Puis, à la fin du film, d’un ton décontracté, il lança :
— Mon père a appelé. Maman déprime là-bas.
— Elle devrait peut-être consulter un spécialiste ? proposa Nina.
— Non, non, c’est juste l’ennui. Les voisins sont partis, le village se vide.
— Et s’ils déménageaient ailleurs ?
— Leur pension ne suffit pas… Mais toi, tu as un grand appartement !
Un frisson glacé parcourut l’échine de Nina.
— Attends… tu veux dire… ici ? Chez nous ?
— Bah oui. Ils prendraient une chambre. Tu ne vois pas d’inconvénient ?
Elle resta figée.
— Wanja… C’est mon appartement. Mon bureau, mon espace…
— Ton bureau peut aller dans la cuisine, répondit-il comme s’il parlait d’un meuble.
Elle sentit monter la colère.
— Tu ne m’as même pas demandé mon avis.
— Ce sont MES parents. Tu n’es pas prête à leur offrir un toit ?
— Il ne s’agit pas d’un toit, mais d’une décision qu’on aurait dû prendre ensemble.
Le ton monta. Wanja s’irrita :
— Si tu ne peux pas les accepter, alors peut-être qu’on doit reconsidérer notre avenir.
Nina, stupéfaite, comprit qu’il était sérieux.
— Tu veux dire que notre mariage dépend de ça ?
Il la regardait sans fléchir.
Lorsqu’elle voulut quitter la pièce, il la saisit brusquement par le poignet.
— On ne part pas tant que ce n’est pas réglé.
Elle se dégagea :
— Ou tu me lâches, ou j’appelle la police.
Il recula.
— Désolé…
Mais Nina voyait clair : il venait de franchir une limite. Et il ne semblait même pas le réaliser.

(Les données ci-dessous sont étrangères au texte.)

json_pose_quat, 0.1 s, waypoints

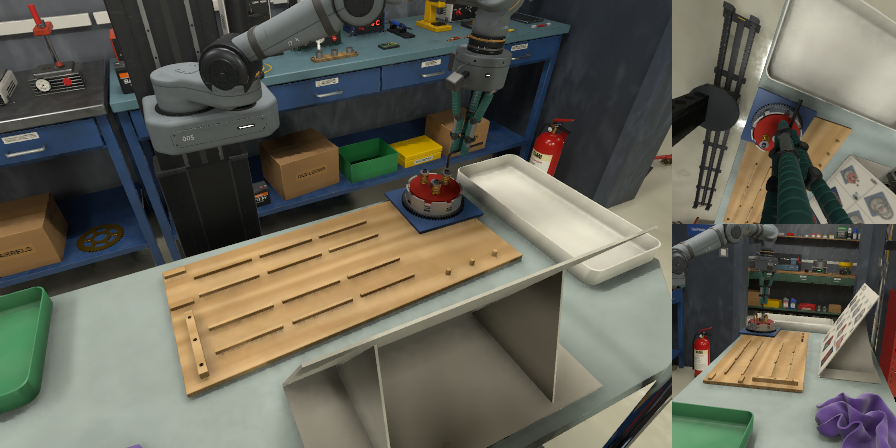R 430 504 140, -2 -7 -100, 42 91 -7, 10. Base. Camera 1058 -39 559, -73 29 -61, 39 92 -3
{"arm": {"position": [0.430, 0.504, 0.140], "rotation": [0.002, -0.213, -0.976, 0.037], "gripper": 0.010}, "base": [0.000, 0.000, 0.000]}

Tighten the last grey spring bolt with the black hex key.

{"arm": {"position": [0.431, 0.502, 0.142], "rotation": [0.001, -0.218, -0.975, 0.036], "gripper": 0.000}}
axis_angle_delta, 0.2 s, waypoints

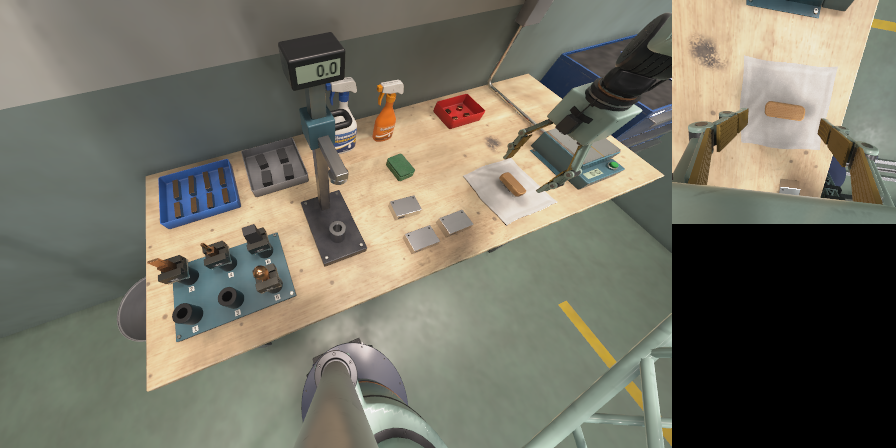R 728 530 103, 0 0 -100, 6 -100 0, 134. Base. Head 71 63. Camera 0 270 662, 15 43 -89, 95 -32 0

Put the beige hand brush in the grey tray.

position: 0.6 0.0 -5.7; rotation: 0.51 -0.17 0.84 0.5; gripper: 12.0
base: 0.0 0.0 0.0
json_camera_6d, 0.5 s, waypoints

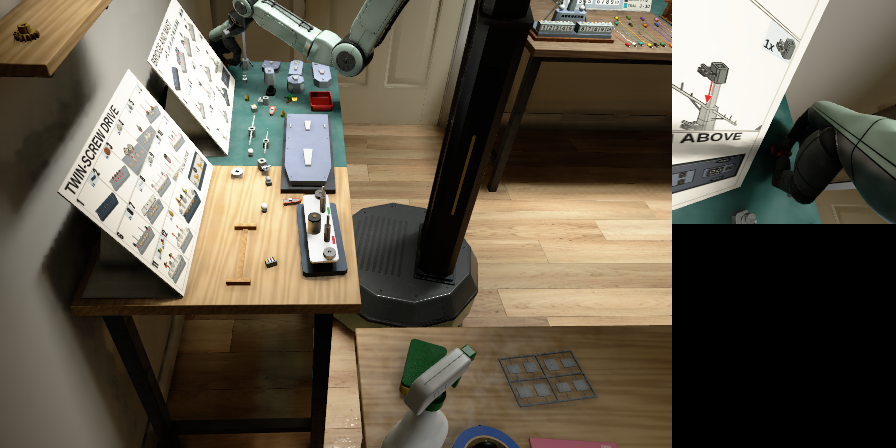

Les jours suivants furent silencieux, tendus.
Puis, un matin, son téléphone sonna. C’était Margarita.
— Alors, c’est vrai ? Tu refuses de nous accueillir ? Mais peu importe, on emménage dans deux semaines. Nikolaï organise déjà le transport.
Nina sentit le sol se dérober sous ses pieds.
Wanja avait tout planifié dans son dos.
Elle l’appela immédiatement. Répondeur. Message.
Trois heures plus tard, il répondit : « On en parle ce soir. »
Ce soir-là, il rentra comme si de rien n’était. Mais Nina, assise, calme, l’attendait.
— Explique-moi. Ta mère m’a appelée. Vous avez déjà fixé une date ?
— On en a juste parlé…
— Non. Vous avez décidé. Sans moi. Encore une fois.
La discussion dégénéra rapidement.
— Trois pièces ! cria-t-il. Et tu ne peux pas en libérer une ?
— Il ne s’agit pas d’espace, Wanja. Mais de respect. Tu imposes.
Il hurla qu’elle était égoïste.
Elle le regarda, sereine.
— Tu sais quoi ? J’ai compris une chose ces derniers jours.
Elle enleva lentement sa bague.
— Je ne peux pas épouser un homme qui ignore mes limites.
— Tu veux annuler le mariage… pour ça ?
— Pour ça, oui. Parce que tu refuses de me respecter.
Elle posa la bague et quitta la pièce.
Elle rassembla ses affaires, prépara une valise pour Wanja.
Quand il la vit, il fulmina.
— Tu vas le regretter.
— Non, dit-elle. Je me sauve.
Il claqua la porte. Nina s’effondra en larmes.
Mais pas de chagrin. Juste d’épuisement, de soulagement.
Plus tard, Margarita l’appela. Un torrent d’insultes.
Nina l’écouta. Puis répondit simplement :
— Il n’y a jamais eu de famille à briser.
Et elle raccrocha.
Dans les jours qui suivirent, elle annula tout : robe, traiteur, salle. À chaque coup de fil, elle se sentait plus légère.
Une semaine plus tard, elle retrouva Mascha dans un café.
— Comment tu te sens ?
— Libre. Et soulagée.
Elle sourit.
— J’ai compris que je préfère vivre seule dans ma paix que d’être envahie par des gens que je n’ai pas invités.
Le soleil filtrait entre les nuages. Nina leva les yeux, prit une profonde inspiration.
Un nouveau départ s’ouvrait devant elle. Un où sa voix compterait. Enfin.